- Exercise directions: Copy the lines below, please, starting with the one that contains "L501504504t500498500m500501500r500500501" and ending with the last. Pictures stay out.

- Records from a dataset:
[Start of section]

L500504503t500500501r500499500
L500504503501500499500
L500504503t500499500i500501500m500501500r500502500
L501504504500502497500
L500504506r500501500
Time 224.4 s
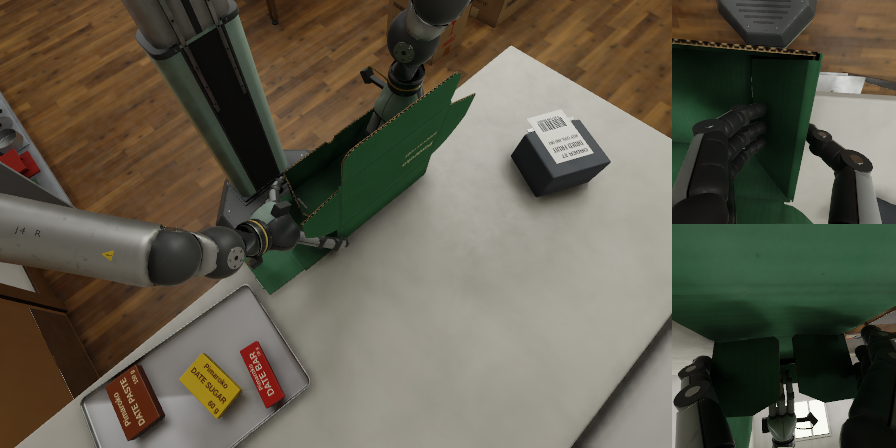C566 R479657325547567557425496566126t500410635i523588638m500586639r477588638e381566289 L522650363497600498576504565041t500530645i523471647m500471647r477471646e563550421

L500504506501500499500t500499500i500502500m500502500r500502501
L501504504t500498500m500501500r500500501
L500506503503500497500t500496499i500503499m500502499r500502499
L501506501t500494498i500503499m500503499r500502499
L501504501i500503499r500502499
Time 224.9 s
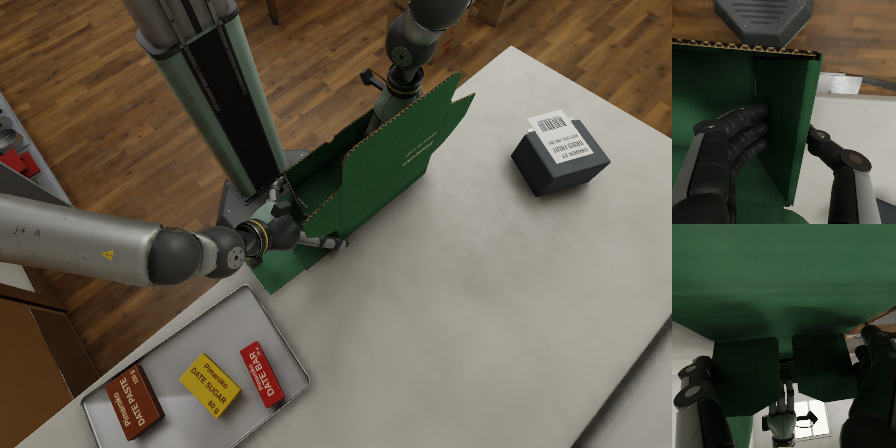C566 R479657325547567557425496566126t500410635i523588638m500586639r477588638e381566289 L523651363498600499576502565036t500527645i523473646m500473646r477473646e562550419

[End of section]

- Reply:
L501504504t500498500m500501500r500500501
L500506503503500497500t500496499i500503499m500502499r500502499
L501506501t500494498i500503499m500503499r500502499
L501504501i500503499r500502499
Time 224.9 s
C566 R479657325547567557425496566126t500410635i523588638m500586639r477588638e381566289 L523651363498600499576502565036t500527645i523473646m500473646r477473646e562550419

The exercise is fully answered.